The mass of the object is $5.75\text{kg}$, the position of the object in x-direction at $t=2\text{s}$ is $8.50\text{m}$ and the position of the object in y-direction at $t=2\text{s}$ is $5.0\text{m}$.

Formula to calculate the acceleration of the object in x-direction is,

$x=v_{\text{xi}}t+\frac{1}{2}{a}_{\text{x}}{t}^2$

• $x$ is the position of the object at $t=2\text{s}$.
• $t$ is the time.
• $a_{\text{x}}$ is the acceleration of the object in x-direction.

Substitute $5.0\text{m}/\text{s}$ for $v_{\text{xi}}$, $8.50\text{m}$ for $x$ and $2\text{s}$ for $t$ to find $a_{\text{x}}$.

$\begin{array}{c}8.50\text{m}=\left(5.0\text{m}/\text{s}\right)\left(2\text{s}\right)+\frac{1}{2}{a}_{\text{x}}{\left(2\text{s}\right)}^2\\ \frac{1}{2}{a}_{\text{x}}{\left(2\text{s}\right)}^2=-1.5\text{m}\\ a_{\text{x}}=\frac{-1.5\text{m}}{2{\text{s}}^{\text{2}}}\\ =-0.75\text{m}/{\text{s}}^{\text{2}}\end{array}$

Formula to calculate the acceleration of the object in x-direction is,

$y=v_{\text{yi}}t+\frac{1}{2}{a}_{\text{y}}{t}^2$

• $y$ is the position of the object in y-direction at $t=2\text{s}$.
• $a_{\text{y}}$ is the acceleration of the object in y-direction.

Substitute $-3.00\text{m}/\text{s}$ for $v_{\text{yi}}$, $5.00\text{m}$ for $x$ and $2\text{s}$ for $t$ to find $a_{\text{y}}$.

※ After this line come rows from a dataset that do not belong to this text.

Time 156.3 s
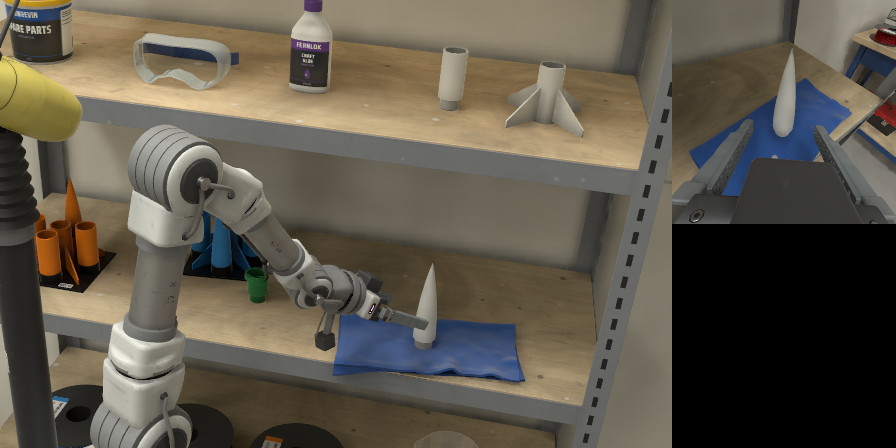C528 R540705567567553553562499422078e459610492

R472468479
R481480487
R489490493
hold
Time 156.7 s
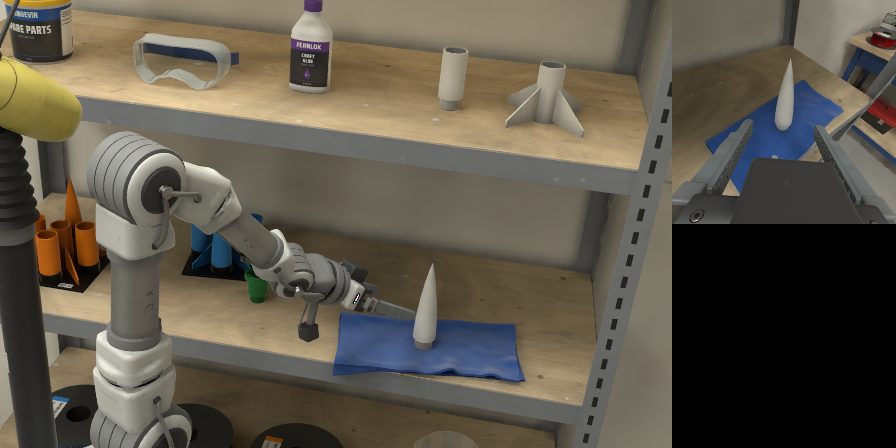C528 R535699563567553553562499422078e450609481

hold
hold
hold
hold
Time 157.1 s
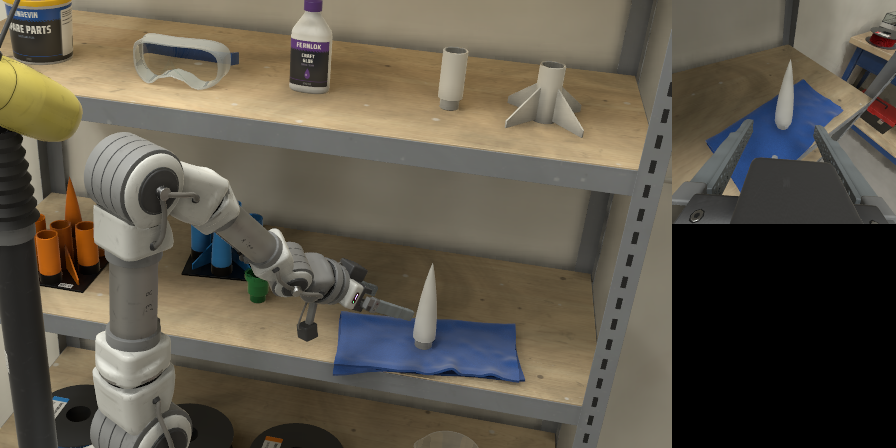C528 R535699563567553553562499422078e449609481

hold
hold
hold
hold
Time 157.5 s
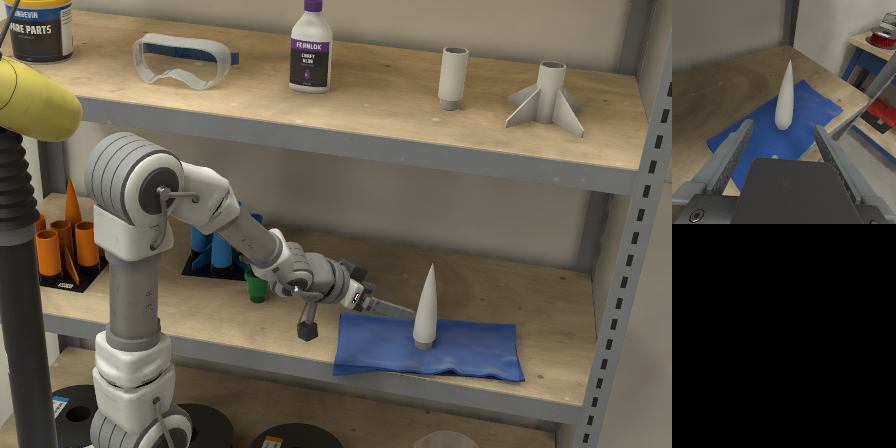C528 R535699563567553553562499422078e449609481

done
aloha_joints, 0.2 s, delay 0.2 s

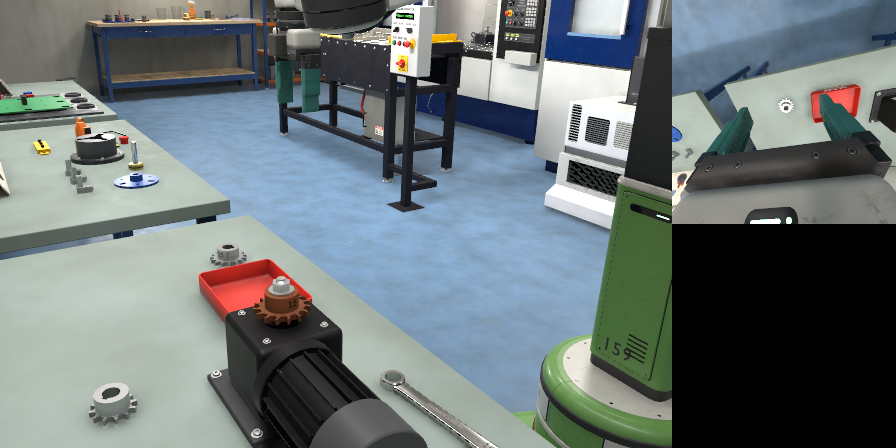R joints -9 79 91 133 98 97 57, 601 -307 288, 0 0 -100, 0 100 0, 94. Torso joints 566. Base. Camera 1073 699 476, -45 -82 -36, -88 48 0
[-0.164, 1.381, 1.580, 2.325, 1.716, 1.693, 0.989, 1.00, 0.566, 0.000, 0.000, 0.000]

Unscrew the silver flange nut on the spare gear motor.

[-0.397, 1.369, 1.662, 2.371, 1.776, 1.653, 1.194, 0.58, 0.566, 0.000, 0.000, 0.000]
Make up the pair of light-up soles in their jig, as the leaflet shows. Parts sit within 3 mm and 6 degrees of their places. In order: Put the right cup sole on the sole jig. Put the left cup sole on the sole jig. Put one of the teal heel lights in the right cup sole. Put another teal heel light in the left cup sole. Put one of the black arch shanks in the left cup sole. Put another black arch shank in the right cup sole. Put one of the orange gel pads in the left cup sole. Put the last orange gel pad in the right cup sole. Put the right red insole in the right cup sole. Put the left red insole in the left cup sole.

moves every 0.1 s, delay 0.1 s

$\begin{array}{c}5.00\text{m}=\left(-3.00\text{m}/\text{s}\right)\left(2\text{s}\right)+\frac{1}{2}{a}_{\text{y}}{\left(2\text{s}\right)}^2\\ \frac{1}{2}{a}_{\text{y}}{\left(2\text{s}\right)}^2=11\text{m}\\ a_{\text{y}}=\frac{11\text{m}}{2{\text{s}}^{\text{2}}}\\ =5.5\text{m}/{\text{s}}^{\text{2}}\end{array}$

Formula to calculate the force on the object in x-direction is,

$F_{\text{x}}=m{a}_{\text{x}}$

Formula to calculate the force on the object in y-direction is,

$F_{\text{y}}=m{a}_{\text{y}}$

Formula to calculate the constant force vector on the object is,

$\overrightarrow{F}=F_{\text{x}}\widehat{\text{i}}+F_{\text{y}}\widehat{\text{j}}$

Substitute $m{a}_{\text{x}}$ for $F_{\text{x}}$ and $m{a}_{\text{y}}$ for $F_{\text{y}}$.

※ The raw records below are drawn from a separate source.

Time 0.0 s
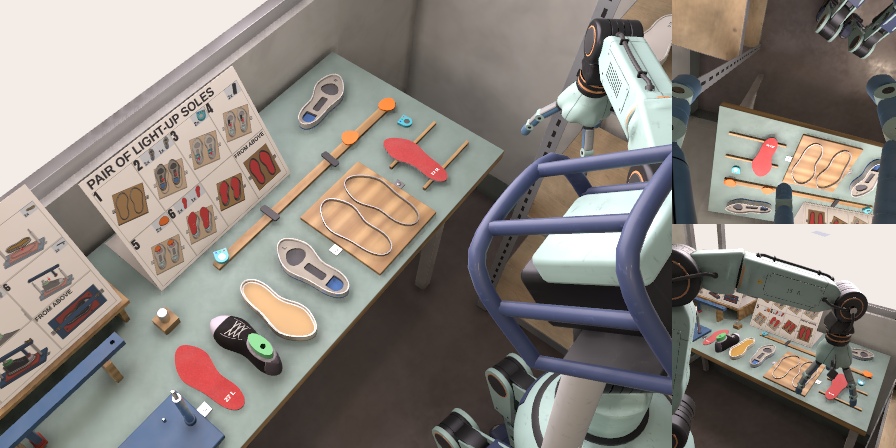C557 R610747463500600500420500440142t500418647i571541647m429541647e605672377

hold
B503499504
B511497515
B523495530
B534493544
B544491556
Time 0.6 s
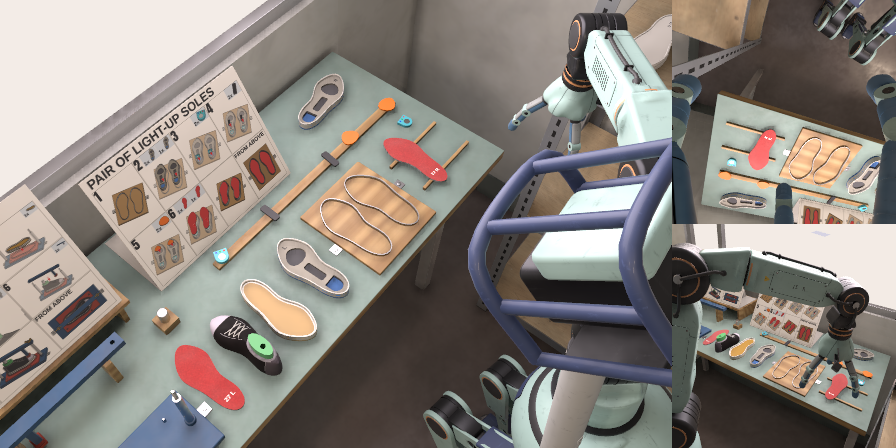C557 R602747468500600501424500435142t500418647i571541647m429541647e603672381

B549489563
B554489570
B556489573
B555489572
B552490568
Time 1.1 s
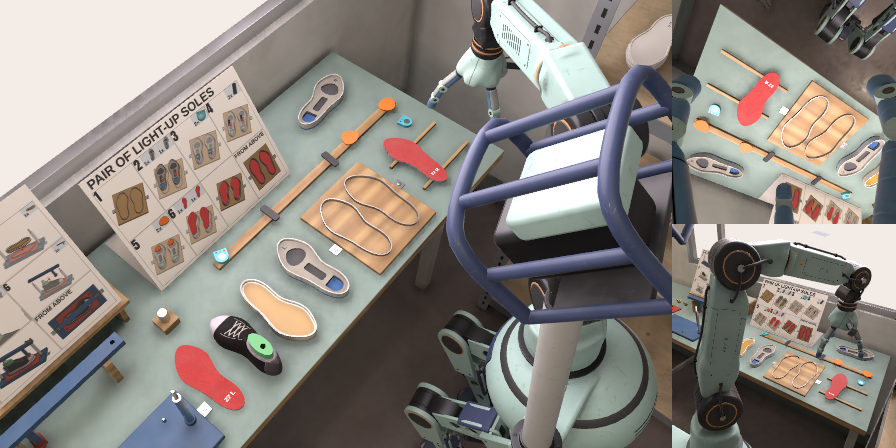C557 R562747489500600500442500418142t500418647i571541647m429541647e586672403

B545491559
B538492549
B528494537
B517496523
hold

$\overrightarrow{F}=\left(m{a}_{\text{x}}\right)\widehat{\text{i}}+\left(m{a}_{\text{y}}\right)\widehat{\text{j}}$

Substitute $5.75\text{kg}$ for $m$, $-0.75\text{m}/{\text{s}}^2$ for $a_{\text{x}}$ and $5.5\text{m}/{\text{s}}^2$ for $a_{\text{y}}$.

$\begin{array}{c}\overrightarrow{F}=\left(5.75\text{kg}\times \left(-0.75\text{m}/{\text{s}}^2\right)\right)\widehat{\text{i}}+\left(5.75\text{kg}\times 5.5\text{m}/{\text{s}}^2\right)\widehat{\text{j}}\\ \text{=}\left(-\text{4}\text{.31}\widehat{\text{i}}+31.6\widehat{\text{j}}\right)\text{kg}\cdot \text{m}/{\text{s}}^{\text{2}}\times \frac{1\text{N}}{\text{kg}\cdot \text{m}/{\text{s}}^{\text{2}}}\\ =\left(-\text{4}\text{.31}\widehat{\text{i}}+31.6\widehat{\text{j}}\right)\text{N}\end{array}$

Conclusion:

Therefore, the constant force acted on the object during the time interval is $\left(-\text{4}\text{.31}\widehat{\text{i}}+31.6\widehat{\text{j}}\right)\text{N}$.

(c)

To determine

The speed of the particle at $t=2\text{s}$.

Answer to Problem 37P

The speed of the particle at $t=2\text{s}$ is $8.73\text{m}/\text{s}$.

Formula to calculate the speed of the object in x-direction is,

$v_{\text{xf}}=v_{\text{xi}}+a_{\text{x}}t$

• $v_{\text{xf}}$ is the x-component of velocity at $t=2\text{s}$.

Substitute $5.0\text{m}/\text{s}$ for $v_{\text{xi}}$, $-0.75\text{m}/s^2$ for $a_{\text{x}}$ and $2\text{s}$ for $t$ to find $v_{\text{xf}}$.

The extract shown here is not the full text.